Is life as a PhD different from life as a PhD candidate? Yes, in some ways. When I visit my old department, my former colleagues update me on their work, their conflicts with their supervisors and worries for the future. It feels strange to suddenly have a perspective that these challenges are things I’ve already undergone and thankfully never need to go back to. From this new perspective, I feel much more senior since I can understand their situation without being there myself. Colleagues used to ask me if I had “landed” in the feeling of being a PhD and I guess this is part of what it ought to feel like. Another difference is the kind of jobs I’m qualified to look for. When I look at university openings, I look through “Postdoc and lecturer positions”, skipping “PhD positions” altogether, realizing that I’m past that stage now. I’ve also grown more comfortable with being a PhD now. In my supervisor's speech at my party, she said that a PhD degree gave a person a social and cultural capital that nobody can take away in a world with sometimes fleeting standards. For me it feels like I know myself better having passed through the other side, and nobody can convince me that I’m any less than the person I am.

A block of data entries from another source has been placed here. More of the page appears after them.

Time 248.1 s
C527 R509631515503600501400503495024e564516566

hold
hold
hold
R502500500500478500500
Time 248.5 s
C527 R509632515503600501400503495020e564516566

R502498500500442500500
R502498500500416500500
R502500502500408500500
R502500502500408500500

Which takes me back to another unemployment office story. They’re experts at looking down on people there, it seems. Job seekers come through the door with hopes of being able to show who they are and what they can do. But they meet a government worker who is often stressed because they think they’ve heard all the job seekers’ problems and counterarguments a thousand times before. The typical government worker there seems to want defend herself from personal attacks by acting as a custodian for the rules (Heard at an obligatory seminar: “Well if you’re not happy with these rules, you can get out the system! Varsågod!”). In short, for working with people in vulnerable situations, I don’t think the workers there always act in a professional way. They meet job seekers willing to show the what they’ve got, yet they act if these people have nothing to prove. Talk about a great way to start people out on their career! Not.

Anyway, I was out there one day because I got a standard letter asking me for a proof of “my grades” (!). I come to the desk and politely explain what I’ve come for.

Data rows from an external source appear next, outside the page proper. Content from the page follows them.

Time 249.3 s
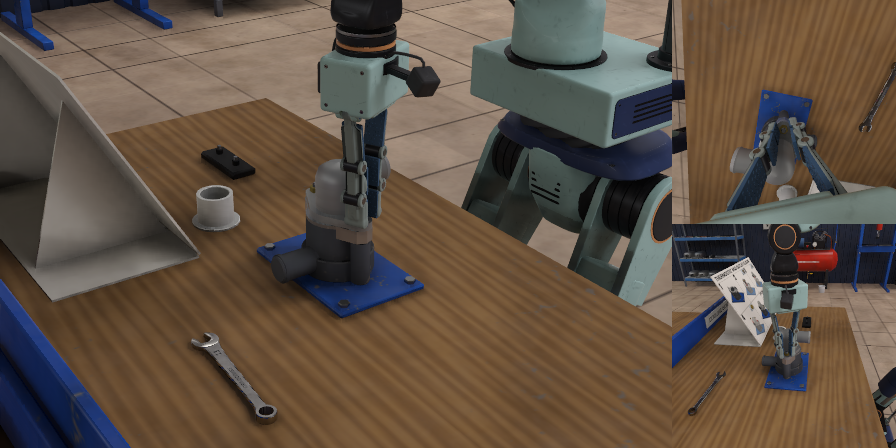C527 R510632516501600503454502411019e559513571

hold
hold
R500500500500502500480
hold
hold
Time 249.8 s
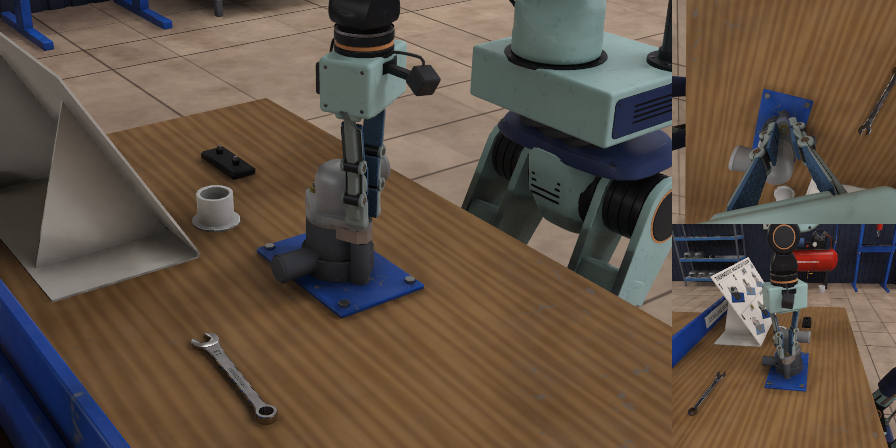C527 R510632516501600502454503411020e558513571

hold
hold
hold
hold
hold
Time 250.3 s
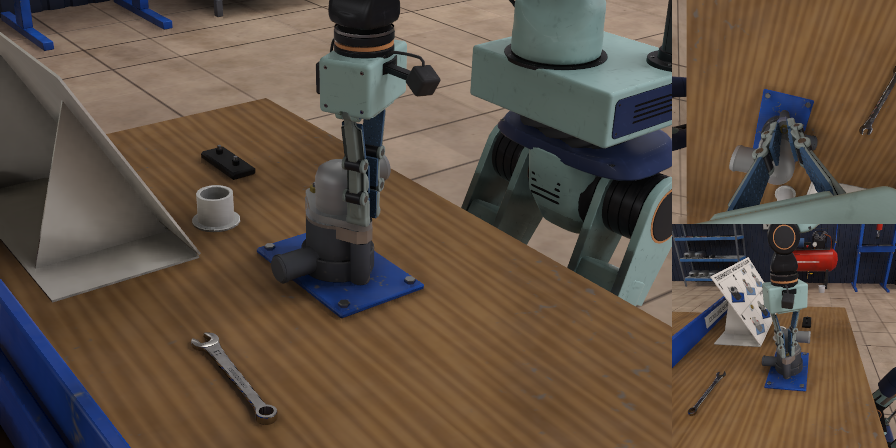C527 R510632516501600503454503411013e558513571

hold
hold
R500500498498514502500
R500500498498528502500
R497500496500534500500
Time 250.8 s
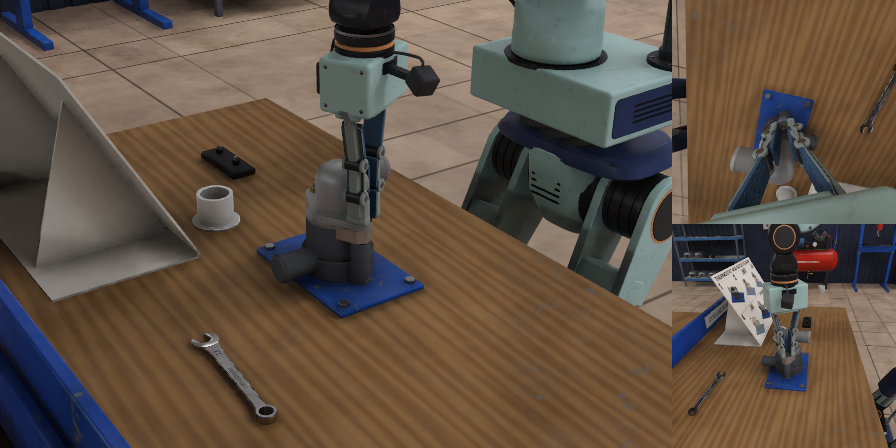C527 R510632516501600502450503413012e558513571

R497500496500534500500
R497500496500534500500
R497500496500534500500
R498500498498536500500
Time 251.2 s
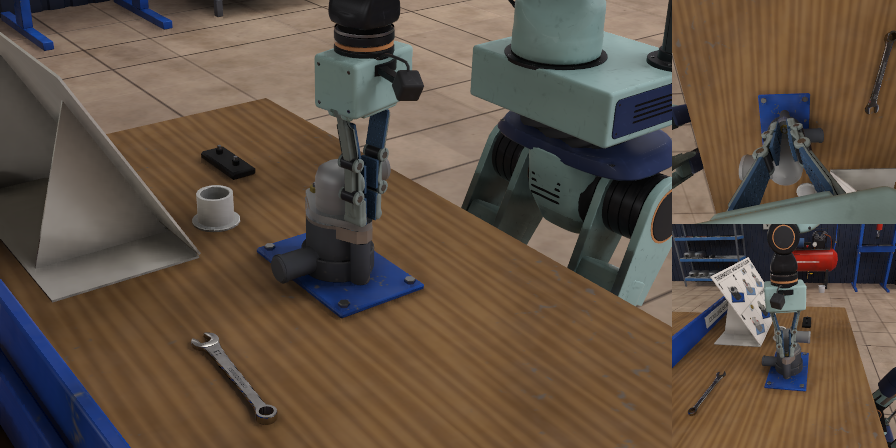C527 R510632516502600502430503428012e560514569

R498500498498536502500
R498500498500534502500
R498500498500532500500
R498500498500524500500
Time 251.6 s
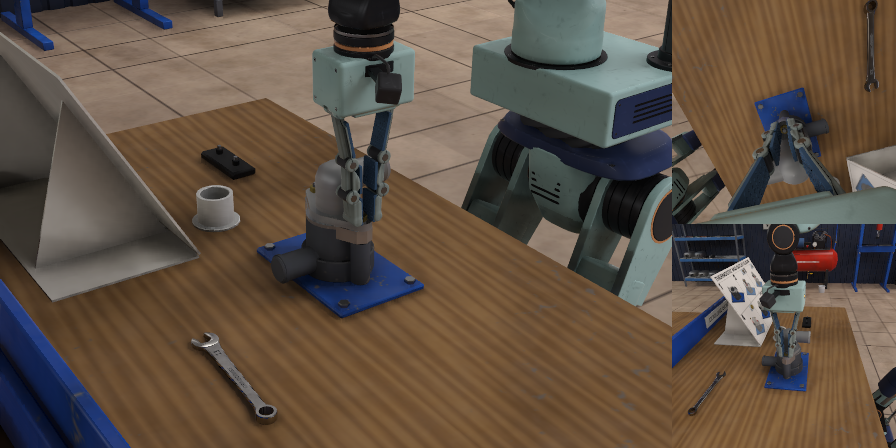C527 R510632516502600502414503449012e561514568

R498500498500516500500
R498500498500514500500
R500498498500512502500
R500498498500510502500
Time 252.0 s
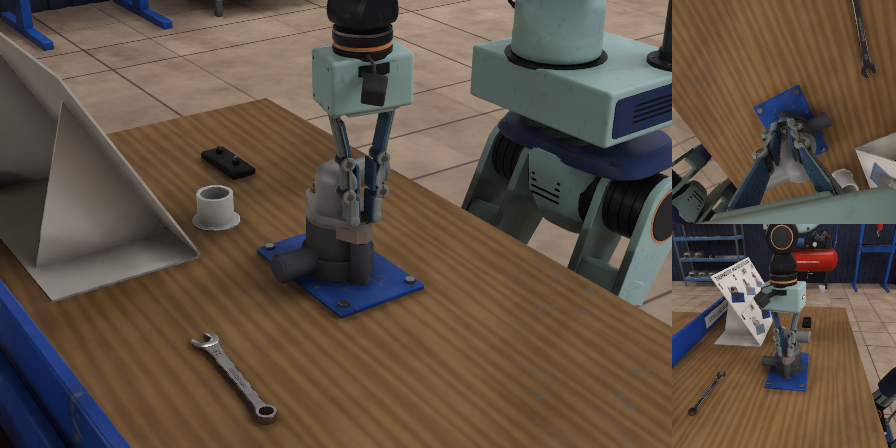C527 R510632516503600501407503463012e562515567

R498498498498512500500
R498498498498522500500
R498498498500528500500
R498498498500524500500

Government worker: Oh, OK. Show me your papers.
Me: (Opening my bag) Well, I have the originals at home, but I did take copies.
Government worker: A-huh! Copies you say. Where are they then?
Me: You see, I thought the originals were much too valuable to take to a place like this. (PANG whiffing a copy of “FILOSOFIE DOKTORSEXAMEN” at her desk).

Man, you should have seen how she wasn’t as cocky anymore after that. 
Sad but true story.

Friday, March 28, 2014

Hoooorah! Yehey! Whee! Whoohoo!

I want to write about something before many of the small memories and mental pictures fade from my brain, before I go on vacation and get loads of other impressions from this spring. I’d likely not forget the factual details about this event. It’s a once-in-a-lifetime thing. The memory of it – and its implications in my life – will be a part of me forever. But certainly, sooner or later, some of the feelings and memories connected to that moment might feel less concrete after a while. So I write in a way that travelers write about their travels: because I want to be able to look back and remember how it felt, and share my memories with others.

The thing I want to write about is that I’ve crossed to the other side. I’ve written four articles over the past 5 years, printed a book last month and passed my thesis defense last Friday. This series in my life had sometimes felt long and drawn-out. At other times, it felt hectic and and intense. I’ve been through periods of both triumph and insecurity, but also satisfaction of getting good things done, and a feeling of competence. In particular, the last half year had been a very intense period that was both an intellectual challenge (and a feat, when I look back at it!) but also an emotional one. I began to understand more and more how the PhD studies are formative years in more ways than just getting a title. Now, I write this, I’m now a PhD. After a week passed, I also feel that I am getting more satisfied and “at home” with the idea, as I begin used to the thought that my PhD studies are, indeed, all over. I made it!!!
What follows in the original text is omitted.